Ужас не самоубийство, не сама по себе тоска, которая скрутит и толкнет в «неведомое». А то, что человек всегда волен выбрать этот путь. Свобода в романе сама — волшебная сфера, кругообращающая ужас и чудо. В романе есть притча о трёх математиках, скрывшихся от репрессий в лесах — и создавших там свое, математическое измерение, обнулившее время и зло. А есть реальная встреча с девушкой, показавшейся Ане «дьяволом»: едва не разбила их с Костей начинавшийся роман и Аню искушала разбиться. В той встрече тоже был ресурс свободы — пучок альтернатив. Трое на льду в Рождество, явленные в финале романа, — лишь одна из возможностей, выбранных героями. Тогда как остальные варианты словно тоже никуда не делись и тянутся за ними, преследуют, томят.
Порядок, рутина, «годовой круг» — противовес: то, что удерживает от срыва в «неведомое», от выедающего плоть жизни «простора». Социальное — задача, говорим мы, и эта задача решается в кругу семьи. Близкие и быт очерчивают круг выбора, не дают сорваться во всевозможность, другое имя которой — смерть. Так и о самоубийстве отца Кости сказано: «просто выход был бы в том, чтобы всё время/ длить струйку/ чтобы не кончался шампунь, горячая вода/ и все были бы дома/ но сбой — и всё пошло не так/ кончился вечный цикл, годовой круг/ прыжок в сторону — наступила свобода, смерть».
И роль ребенка в таком случае вовсе не фоновая: дочь в романе — амбассадор порядка, заземляющий готовых сорваться родителей. Когда однажды посреди упорядоченного утра Костя оседает на пол — очевидно, под грузом одолевших мыслей, — и Аня, наскоро собрав готовый завтрак, опускается рядом — его то ли поддержать, то ли от крайностей удержать, — дочь безошибочно чувствует угрозу и принимается тормошить вышедших из строя взрослых непреклонными детскими нуждами.

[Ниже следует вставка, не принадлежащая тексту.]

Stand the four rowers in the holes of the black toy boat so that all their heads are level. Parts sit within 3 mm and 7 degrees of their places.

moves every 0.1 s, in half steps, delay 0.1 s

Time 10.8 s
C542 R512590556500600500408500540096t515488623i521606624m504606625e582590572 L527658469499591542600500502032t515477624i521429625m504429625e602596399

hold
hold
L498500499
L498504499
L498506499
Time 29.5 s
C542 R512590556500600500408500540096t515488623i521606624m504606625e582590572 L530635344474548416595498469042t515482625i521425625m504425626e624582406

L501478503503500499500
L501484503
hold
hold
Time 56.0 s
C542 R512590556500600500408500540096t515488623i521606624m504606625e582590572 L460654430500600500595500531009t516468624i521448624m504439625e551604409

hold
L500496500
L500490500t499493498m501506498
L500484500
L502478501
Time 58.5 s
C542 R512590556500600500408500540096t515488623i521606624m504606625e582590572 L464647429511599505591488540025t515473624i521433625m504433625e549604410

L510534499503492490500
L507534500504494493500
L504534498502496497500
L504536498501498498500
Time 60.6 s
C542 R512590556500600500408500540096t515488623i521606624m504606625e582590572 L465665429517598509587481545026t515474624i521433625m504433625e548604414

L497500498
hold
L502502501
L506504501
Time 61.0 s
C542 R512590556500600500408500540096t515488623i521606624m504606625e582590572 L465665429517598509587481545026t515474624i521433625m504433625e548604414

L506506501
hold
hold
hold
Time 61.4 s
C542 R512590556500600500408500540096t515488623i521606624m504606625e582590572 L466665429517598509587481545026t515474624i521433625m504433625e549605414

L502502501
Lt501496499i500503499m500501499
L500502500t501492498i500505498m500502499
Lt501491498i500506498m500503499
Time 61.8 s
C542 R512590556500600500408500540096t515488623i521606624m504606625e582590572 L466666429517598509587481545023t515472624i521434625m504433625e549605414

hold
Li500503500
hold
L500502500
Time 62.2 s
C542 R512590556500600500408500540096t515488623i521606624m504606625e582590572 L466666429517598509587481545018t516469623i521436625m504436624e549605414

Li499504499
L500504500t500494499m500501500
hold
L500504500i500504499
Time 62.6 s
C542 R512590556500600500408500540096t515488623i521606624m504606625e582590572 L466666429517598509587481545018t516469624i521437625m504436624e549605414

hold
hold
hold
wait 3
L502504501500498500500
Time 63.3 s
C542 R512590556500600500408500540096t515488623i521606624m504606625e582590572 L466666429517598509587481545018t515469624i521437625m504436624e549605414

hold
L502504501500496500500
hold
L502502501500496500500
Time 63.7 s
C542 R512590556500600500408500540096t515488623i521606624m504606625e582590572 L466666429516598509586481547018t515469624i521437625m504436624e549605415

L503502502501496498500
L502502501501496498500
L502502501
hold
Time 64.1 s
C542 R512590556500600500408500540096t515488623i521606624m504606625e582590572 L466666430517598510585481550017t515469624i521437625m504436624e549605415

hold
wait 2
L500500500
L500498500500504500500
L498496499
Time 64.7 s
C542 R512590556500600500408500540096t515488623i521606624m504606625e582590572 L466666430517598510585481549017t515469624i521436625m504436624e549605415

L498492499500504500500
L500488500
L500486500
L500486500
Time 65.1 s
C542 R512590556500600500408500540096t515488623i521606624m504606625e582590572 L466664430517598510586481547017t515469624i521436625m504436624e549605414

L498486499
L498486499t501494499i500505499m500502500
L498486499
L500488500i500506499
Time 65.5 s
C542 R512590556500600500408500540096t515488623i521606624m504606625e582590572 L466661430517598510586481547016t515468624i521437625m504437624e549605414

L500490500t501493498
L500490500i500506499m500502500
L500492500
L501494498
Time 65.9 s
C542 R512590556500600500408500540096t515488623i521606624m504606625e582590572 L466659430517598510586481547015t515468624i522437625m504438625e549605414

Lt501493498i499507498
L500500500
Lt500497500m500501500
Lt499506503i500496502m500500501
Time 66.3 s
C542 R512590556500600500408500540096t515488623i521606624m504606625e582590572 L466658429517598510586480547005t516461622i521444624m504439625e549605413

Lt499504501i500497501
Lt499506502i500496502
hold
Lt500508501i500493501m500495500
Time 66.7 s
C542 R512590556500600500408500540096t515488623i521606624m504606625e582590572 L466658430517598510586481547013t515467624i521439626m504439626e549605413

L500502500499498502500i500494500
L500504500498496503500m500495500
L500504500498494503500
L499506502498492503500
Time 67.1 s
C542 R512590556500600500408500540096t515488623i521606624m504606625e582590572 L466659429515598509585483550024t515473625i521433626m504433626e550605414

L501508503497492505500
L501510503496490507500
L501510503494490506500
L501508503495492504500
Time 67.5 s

Взрослых удается расшевелить — но не сбить с опасного направления мыслей. Умилительная на поверхности, сцена обдает холодом на глубине: слишком далеки в ней тесно усевшиеся члены семьи. Не выпускают друг друга из виду — и все же будто пробираются издалека, ощупью. Пронзительно точно понимают друг друга — и умалчивают о том, что поняли.
Семья в «Адвенте» — союз людей, тесный и теплый оттого, что они согласились с этой неодолимой дальностью друг друга. «Ведь каждая из наших голов —/ отдельная вселенная/ которая не может находиться рядом с другой/ всегда между ними есть много световых лет».
Взгляд «из той синевы», которым Костя провожает их самих, открыточно гуляющих по льду, не закругляет сюжет чудом. Развязку можно прочесть двояко. Или в эту семью навсегда проник дух запределья. Или это они, узнав вкус запределья, прочнее прониклись духом семьи.
Тесного круга, очерчивающего нас для того, чтобы мы четче разглядели свою безграничность.